Step 3: Customise mannequin.py
As soon as your venture scaffold is prepared, the subsequent step is to configure your mannequin’s habits in mannequin.py. By default, this file features a class known as MyModel that extends ModelClass from Clarifai. Inside this class, you’ll discover 4 fundamental strategies prepared to be used:
load_model()– Masses checkpoints from Hugging Face, initializes the tokenizer, and units up streaming for real-time output.predict()– Handles single-prompt inference and returns responses. You possibly can modify parameters similar tomax_tokens,temperature, andtop_p.generate()– Streams outputs token by token, helpful for stay previews.chat()– Manages multi-turn conversations and returns structured responses.
You need to use these strategies as-is, or customise them to suit your particular mannequin habits. The scaffold ensures that every one core performance is already carried out, so you may get began with minimal setup.
Step 4: Configure config.yaml
The config.yaml file defines mannequin metadata and compute necessities. For Native Runners, most defaults work, but it surely’s vital to know every part:
checkpoints– Specifies the Hugging Face repository and token for personal fashions.inference_compute_info– Defines compute necessities. For Native Runners, you’ll be able to sometimes use defaults. When deploying on devoted infrastructure, you’ll be able to customise accelerators, reminiscence, and CPU primarily based on the mannequin necessities.mannequin– Comprises metadata similar toapp_id,model_id,model_type_id, anduser_id. ExchangeYOUR_USER_IDwith your personal Clarifai consumer ID.
Lastly, the necessities.txt file lists all Python dependencies required on your mannequin. You possibly can add any further packages your mannequin must run.
Step 5: Begin the Native Runner
As soon as your mannequin is configured, you’ll be able to launch it domestically utilizing the Clarifai CLI:
This command begins a Native Runner occasion in your machine. The CLI routinely handles all mandatory setup, so that you don’t must manually configure infrastructure.
After the Native Runner begins, you’ll obtain a public Clarifai URL. This URL acts as a safe gateway to your domestically working mannequin. Any requests made to this endpoint are routed to your native setting, processed by your mannequin, and returned via the identical endpoint.
Run Inference with Native Runner
As soon as your Hugging Face mannequin is working domestically and uncovered by way of the Clarifai Native Runner, you’ll be able to ship inference requests to it from wherever — utilizing both the OpenAI-compatible endpoint or the Clarifai SDK.

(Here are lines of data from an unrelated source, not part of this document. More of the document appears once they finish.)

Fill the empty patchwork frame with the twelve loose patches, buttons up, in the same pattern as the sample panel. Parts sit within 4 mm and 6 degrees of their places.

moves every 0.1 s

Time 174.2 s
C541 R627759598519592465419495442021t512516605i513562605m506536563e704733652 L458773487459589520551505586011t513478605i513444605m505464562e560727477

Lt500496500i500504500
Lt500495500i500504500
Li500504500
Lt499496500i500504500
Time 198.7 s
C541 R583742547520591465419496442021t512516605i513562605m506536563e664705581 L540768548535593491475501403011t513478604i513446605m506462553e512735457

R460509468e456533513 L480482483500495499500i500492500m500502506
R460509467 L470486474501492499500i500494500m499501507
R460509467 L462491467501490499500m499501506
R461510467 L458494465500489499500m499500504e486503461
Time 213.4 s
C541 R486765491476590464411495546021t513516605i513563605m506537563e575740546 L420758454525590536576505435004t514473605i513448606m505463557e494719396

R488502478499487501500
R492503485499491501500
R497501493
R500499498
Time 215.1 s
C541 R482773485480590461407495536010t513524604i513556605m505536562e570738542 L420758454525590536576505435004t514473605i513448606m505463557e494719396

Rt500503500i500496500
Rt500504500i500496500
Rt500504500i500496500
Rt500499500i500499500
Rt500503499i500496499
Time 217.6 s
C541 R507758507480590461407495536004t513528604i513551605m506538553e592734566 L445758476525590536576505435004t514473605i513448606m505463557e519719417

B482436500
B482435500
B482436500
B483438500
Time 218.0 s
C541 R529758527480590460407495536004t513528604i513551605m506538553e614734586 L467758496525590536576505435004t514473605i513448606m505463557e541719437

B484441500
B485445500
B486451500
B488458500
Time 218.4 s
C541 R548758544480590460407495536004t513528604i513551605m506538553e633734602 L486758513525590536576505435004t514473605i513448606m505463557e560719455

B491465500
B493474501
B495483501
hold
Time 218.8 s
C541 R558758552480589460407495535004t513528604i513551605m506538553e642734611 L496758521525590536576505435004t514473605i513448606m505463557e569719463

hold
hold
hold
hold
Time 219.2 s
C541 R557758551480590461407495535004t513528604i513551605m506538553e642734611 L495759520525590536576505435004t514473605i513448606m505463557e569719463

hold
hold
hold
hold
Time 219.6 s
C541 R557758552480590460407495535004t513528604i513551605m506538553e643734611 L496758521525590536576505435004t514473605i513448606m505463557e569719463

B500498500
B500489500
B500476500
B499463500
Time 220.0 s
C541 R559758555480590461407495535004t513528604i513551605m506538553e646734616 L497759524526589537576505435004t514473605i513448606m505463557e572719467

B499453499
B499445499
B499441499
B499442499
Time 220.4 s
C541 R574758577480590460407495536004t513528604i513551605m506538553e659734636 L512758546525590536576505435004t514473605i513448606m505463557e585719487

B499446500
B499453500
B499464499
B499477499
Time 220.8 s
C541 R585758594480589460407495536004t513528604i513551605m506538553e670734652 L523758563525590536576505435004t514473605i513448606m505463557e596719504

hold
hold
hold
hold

Utilizing the OpenAI-Suitable API
Use the OpenAI consumer to ship a request to your domestically working Hugging Face mannequin:
Utilizing the Clarifai Python SDK
You too can work together instantly via the Clarifai SDK, which offers a light-weight interface for inference:
You too can experiment with:
With this setup, your Hugging Face mannequin runs fully in your native {hardware} — but stays accessible by way of Clarifai’s safe public API.
Conclusion
Native Runners offer you full management over the place your fashions run — with out sacrificing integration, safety, or flexibility.
You possibly can prototype, take a look at, and serve actual workloads by yourself {hardware} whereas nonetheless utilizing Clarifai’s platform to route site visitors, deal with authentication, and scale when wanted.
You possibly can strive Native Runners without spending a dime with the Free Tier, or improve to the Developer Plan at $1/month for the primary 12 months to attach as much as 5 Native Runners with limitless hours. Learn extra in the documentation right here to get began.